I've got t ^ 2, but can you explain how you go about solving;

t x -t ^ -1

and;

- t^-1 x - t^-1

just follow the formula i gave you.

if you want to do it the long way, this is how

$(t - t^{-1})^2 = (t - t^{-1})(t - t^{-1})$

$= t^2 - (t \cdot t^{-1}) - (t^{-1} \cdot t) + (t^{-1})^2$ .........hopefully you see how i got to this line. i just expanded the brackets.

Now recall, when multiplying numbers of the same base, we add the indices. that is, $x^a \cdot x^b = x^{a + b}$

that means $t \cdot t^{-1} = t^{1 + (-1)} = t^0 = 1$

so we have

$t^2 - 1 - 1 + (t^{-1})^2$

$= t^2 - 2 + t^{-2}$

( $(t^{-1})^2$ becomes $t^{-2}$ since $(x^a)^b = x^{ab}$ )

**MellowCandle** · January 10th 2009, 06:52 PM

Hello,

Thanks for that, I think I've got it.
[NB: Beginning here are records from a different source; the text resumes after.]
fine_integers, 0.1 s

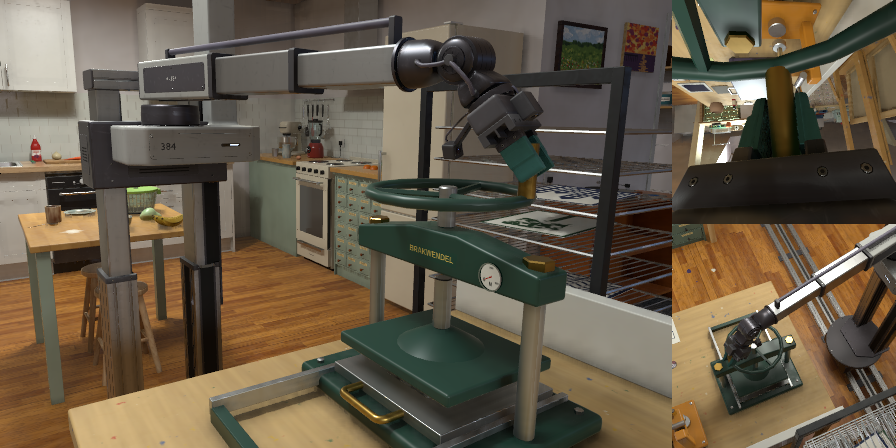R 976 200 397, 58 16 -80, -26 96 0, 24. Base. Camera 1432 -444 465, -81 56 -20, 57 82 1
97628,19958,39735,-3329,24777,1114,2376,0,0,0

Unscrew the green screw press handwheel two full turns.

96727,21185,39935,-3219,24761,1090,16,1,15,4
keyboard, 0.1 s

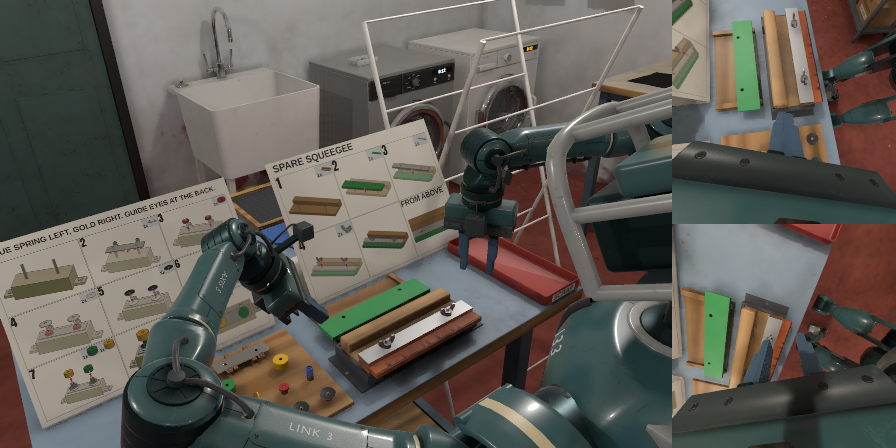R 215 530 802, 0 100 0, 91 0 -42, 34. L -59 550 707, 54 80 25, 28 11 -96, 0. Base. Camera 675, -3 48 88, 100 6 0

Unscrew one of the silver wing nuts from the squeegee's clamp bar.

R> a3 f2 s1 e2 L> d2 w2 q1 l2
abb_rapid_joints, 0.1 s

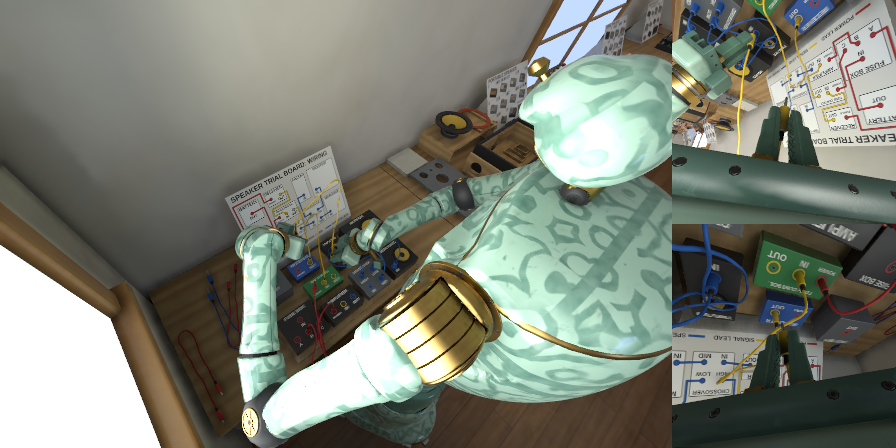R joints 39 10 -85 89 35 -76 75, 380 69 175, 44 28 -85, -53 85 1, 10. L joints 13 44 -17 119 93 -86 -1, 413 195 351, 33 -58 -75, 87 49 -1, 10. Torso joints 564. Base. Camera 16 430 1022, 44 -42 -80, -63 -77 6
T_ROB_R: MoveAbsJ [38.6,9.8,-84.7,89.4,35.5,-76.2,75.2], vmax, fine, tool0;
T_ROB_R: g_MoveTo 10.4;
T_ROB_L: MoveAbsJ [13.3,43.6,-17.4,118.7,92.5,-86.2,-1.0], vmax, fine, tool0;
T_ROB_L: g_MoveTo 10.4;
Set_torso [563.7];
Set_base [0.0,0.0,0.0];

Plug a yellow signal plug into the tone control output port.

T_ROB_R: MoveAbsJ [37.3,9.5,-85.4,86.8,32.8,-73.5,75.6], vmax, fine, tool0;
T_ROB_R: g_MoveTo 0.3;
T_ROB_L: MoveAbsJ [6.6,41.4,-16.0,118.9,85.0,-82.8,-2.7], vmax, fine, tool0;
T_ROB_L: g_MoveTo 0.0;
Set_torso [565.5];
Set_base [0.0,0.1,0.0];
I think I became phased by the presence of the minus signs in the following calculations;

$t \cdot - t^{-1}$

and

$- t^{-1} \cdot - t^{-1}$

It feels as if the negativity / positivity of the terms is treated 'crudely' (apologies for the poor description.) For example, in the first, the minus sign of the second term is nudged out of the way in order to make the calculation;

$- t^{1} \cdot t^{-1}$

**Jhevon** · January 10th 2009, 06:59 PM

Originally Posted by MellowCandle

Hello,

Thanks for that, I think I've got it. I think I became phased by the presence of the minus signs in the following calculations;

$t \cdot - t^{-1}$

and

$- t^{-1} \cdot - t^{-1}$

It feels as if the negativity / positivity of the terms is treated 'crudely' (apologies for the poor description.) For example, in the first, the minus sign of the second term is nudged out of the way in order to make the calculation;

$- t^{1} \cdot t^{-1}$

i'm sorry, i don't understand what you are saying.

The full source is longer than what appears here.